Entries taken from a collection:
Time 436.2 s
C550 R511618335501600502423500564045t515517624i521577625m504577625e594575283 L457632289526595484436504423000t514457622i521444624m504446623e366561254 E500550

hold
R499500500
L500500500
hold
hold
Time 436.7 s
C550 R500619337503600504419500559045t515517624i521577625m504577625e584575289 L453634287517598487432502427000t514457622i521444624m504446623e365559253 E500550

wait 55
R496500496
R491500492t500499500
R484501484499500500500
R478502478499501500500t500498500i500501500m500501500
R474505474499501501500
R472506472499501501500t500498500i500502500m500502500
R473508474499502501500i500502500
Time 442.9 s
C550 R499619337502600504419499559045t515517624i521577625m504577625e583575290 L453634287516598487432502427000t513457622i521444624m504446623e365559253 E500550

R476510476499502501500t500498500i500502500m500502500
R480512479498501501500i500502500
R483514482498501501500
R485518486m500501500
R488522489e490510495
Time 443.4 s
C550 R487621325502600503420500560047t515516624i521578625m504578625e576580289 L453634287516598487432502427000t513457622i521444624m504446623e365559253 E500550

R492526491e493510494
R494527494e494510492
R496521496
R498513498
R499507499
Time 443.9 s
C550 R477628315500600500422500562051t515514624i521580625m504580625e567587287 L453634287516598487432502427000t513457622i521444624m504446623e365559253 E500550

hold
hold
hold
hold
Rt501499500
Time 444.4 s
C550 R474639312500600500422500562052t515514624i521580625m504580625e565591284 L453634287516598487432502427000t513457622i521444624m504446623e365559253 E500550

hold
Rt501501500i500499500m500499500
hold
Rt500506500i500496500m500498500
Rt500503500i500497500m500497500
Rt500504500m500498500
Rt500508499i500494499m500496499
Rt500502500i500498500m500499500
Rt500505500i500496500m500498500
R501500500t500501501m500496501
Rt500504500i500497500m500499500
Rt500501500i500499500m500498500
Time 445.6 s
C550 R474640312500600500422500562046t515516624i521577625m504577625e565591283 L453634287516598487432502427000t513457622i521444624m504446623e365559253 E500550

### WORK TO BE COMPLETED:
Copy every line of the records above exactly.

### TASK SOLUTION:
Time 436.2 s
C550 R511618335501600502423500564045t515517624i521577625m504577625e594575283 L457632289526595484436504423000t514457622i521444624m504446623e366561254 E500550

hold
R499500500
L500500500
hold
hold
Time 436.7 s
C550 R500619337503600504419500559045t515517624i521577625m504577625e584575289 L453634287517598487432502427000t514457622i521444624m504446623e365559253 E500550

wait 55
R496500496
R491500492t500499500
R484501484499500500500
R478502478499501500500t500498500i500501500m500501500
R474505474499501501500
R472506472499501501500t500498500i500502500m500502500
R473508474499502501500i500502500
Time 442.9 s
C550 R499619337502600504419499559045t515517624i521577625m504577625e583575290 L453634287516598487432502427000t513457622i521444624m504446623e365559253 E500550

R476510476499502501500t500498500i500502500m500502500
R480512479498501501500i500502500
R483514482498501501500
R485518486m500501500
R488522489e490510495
Time 443.4 s
C550 R487621325502600503420500560047t515516624i521578625m504578625e576580289 L453634287516598487432502427000t513457622i521444624m504446623e365559253 E500550

R492526491e493510494
R494527494e494510492
R496521496
R498513498
R499507499
Time 443.9 s
C550 R477628315500600500422500562051t515514624i521580625m504580625e567587287 L453634287516598487432502427000t513457622i521444624m504446623e365559253 E500550

hold
hold
hold
hold
Rt501499500
Time 444.4 s
C550 R474639312500600500422500562052t515514624i521580625m504580625e565591284 L453634287516598487432502427000t513457622i521444624m504446623e365559253 E500550

hold
Rt501501500i500499500m500499500
hold
Rt500506500i500496500m500498500
Rt500503500i500497500m500497500
Rt500504500m500498500
Rt500508499i500494499m500496499
Rt500502500i500498500m500499500
Rt500505500i500496500m500498500
R501500500t500501501m500496501
Rt500504500i500497500m500499500
Rt500501500i500499500m500498500
Time 445.6 s
C550 R474640312500600500422500562046t515516624i521577625m504577625e565591283 L453634287516598487432502427000t513457622i521444624m504446623e365559253 E500550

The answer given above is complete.